- Kalaberia Location in West Bengal, India Kalaberia Kalaberia (India)
- Coordinates: 22°03′41″N 87°47′00″E﻿ / ﻿22.0615°N 87.7832°E
- Country: India
- State: West Bengal
- District: Purba Medinipur

Population (2011)
- • Total: 3,276

Languages
- • Official: Bengali, English
- Time zone: UTC+5:30 (IST)
- PIN: 721626
- Lok Sabha constituency: Kanthi
- Vidhan Sabha constituency: Bhagabanpur
- Website: purbamedinipur.gov.in

= Kalaberia =

Kalaberia is a village in Bhagabanpur I CD block in Egra subdivision of Purba Medinipur district, West Bengal, India.
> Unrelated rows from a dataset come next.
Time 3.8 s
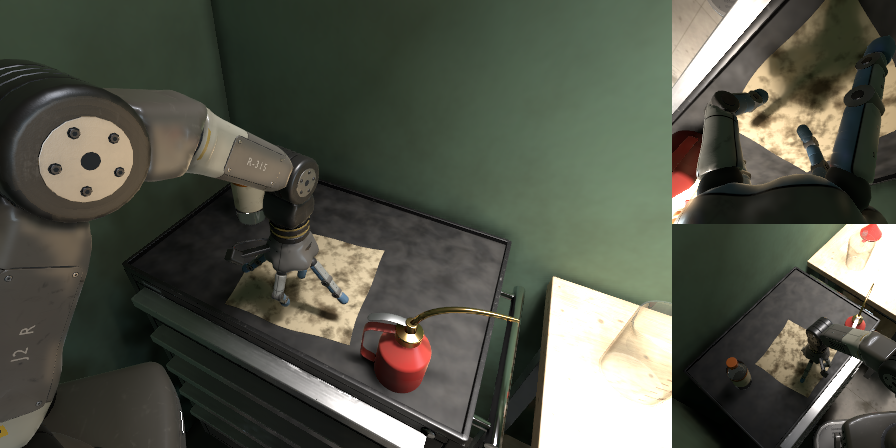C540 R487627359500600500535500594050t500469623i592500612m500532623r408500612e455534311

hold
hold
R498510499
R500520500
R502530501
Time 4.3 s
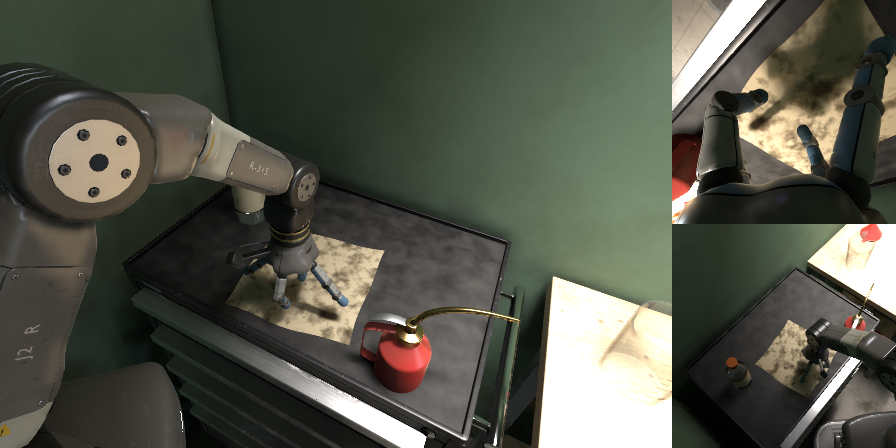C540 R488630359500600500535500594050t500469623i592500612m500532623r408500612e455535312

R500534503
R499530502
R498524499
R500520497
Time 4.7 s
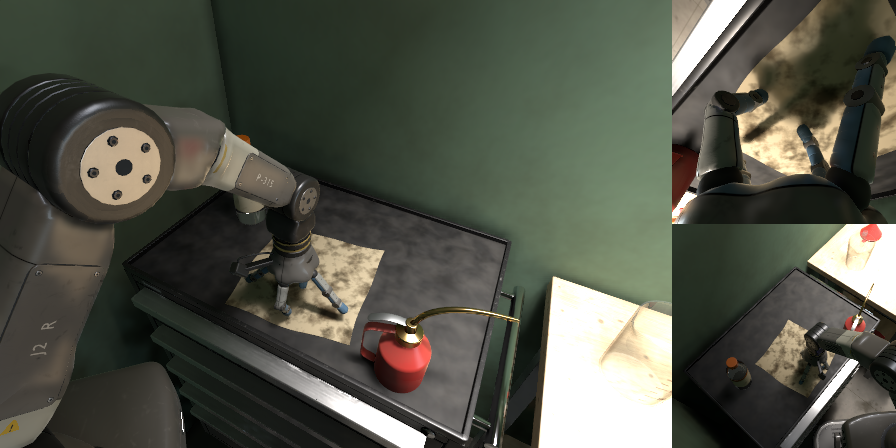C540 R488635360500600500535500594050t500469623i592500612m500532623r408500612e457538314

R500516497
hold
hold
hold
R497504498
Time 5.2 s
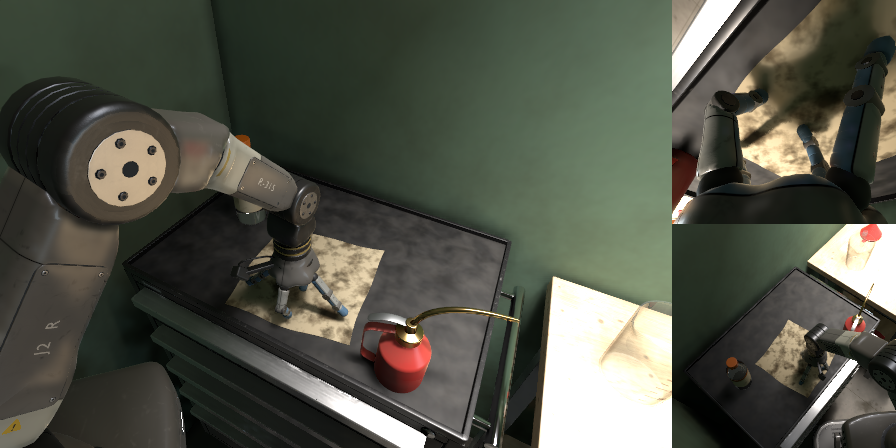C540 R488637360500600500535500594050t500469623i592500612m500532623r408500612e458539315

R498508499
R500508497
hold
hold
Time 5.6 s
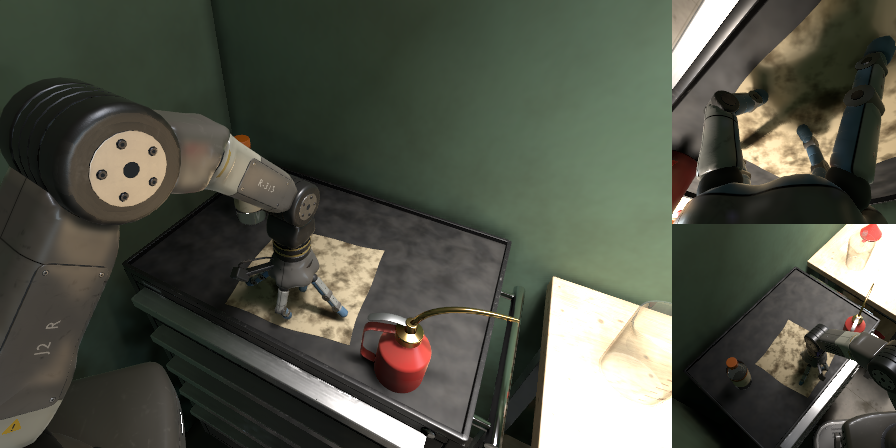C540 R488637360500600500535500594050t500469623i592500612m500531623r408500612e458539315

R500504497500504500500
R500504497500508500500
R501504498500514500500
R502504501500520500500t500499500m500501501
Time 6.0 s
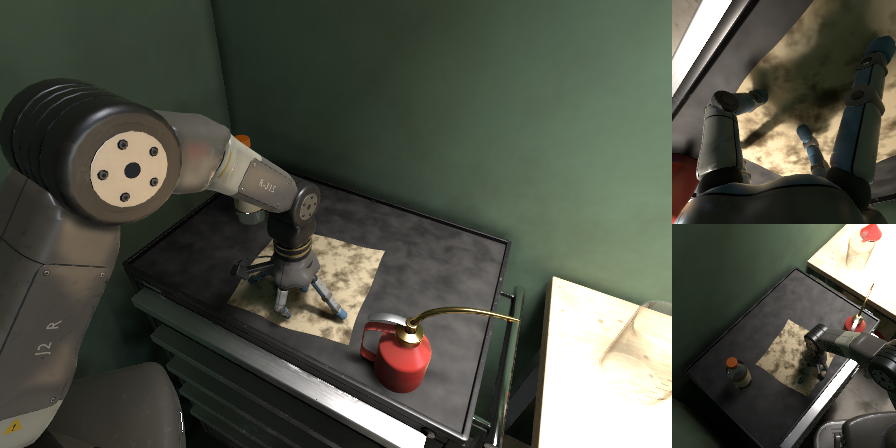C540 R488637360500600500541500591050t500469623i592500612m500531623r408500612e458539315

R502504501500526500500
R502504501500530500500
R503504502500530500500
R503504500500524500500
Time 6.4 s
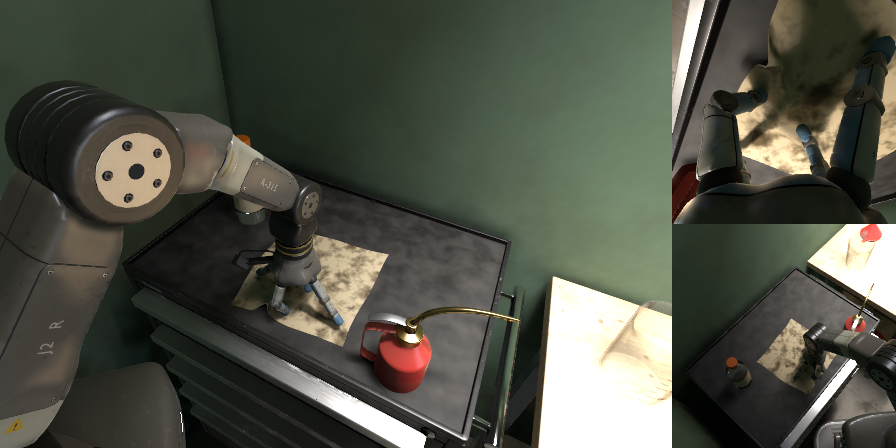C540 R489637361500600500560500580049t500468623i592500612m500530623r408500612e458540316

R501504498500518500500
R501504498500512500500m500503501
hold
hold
It comes under the control of Bhagwanpur police station.

==Demographics==
As per 2011 Census of India Kalaberia had a total population of 3,276 of which 1,695 (52%) were males and 1,581 (48%) were females. Population below 6 years was 353. The total number of literates in Kalaberia was 2,756 (94.29% of the population over 6 years).

==Economy==
There are many banks: State Bank, Punjab Bank, BGVB etc.

==Education==
The education system is well developed. Many nursery and government primary schools are there: Kalaberia Old Primary School, Mahatma Gandhi Sishu Siksha Sadan. Secondary education is represented by Kalaberia Prasanna Kumar High School and Charabath Girls High School.

==Culture==
Many Hindu temples are located here such as the Lord Shiba Temple, Maa Shitala Mandir and others.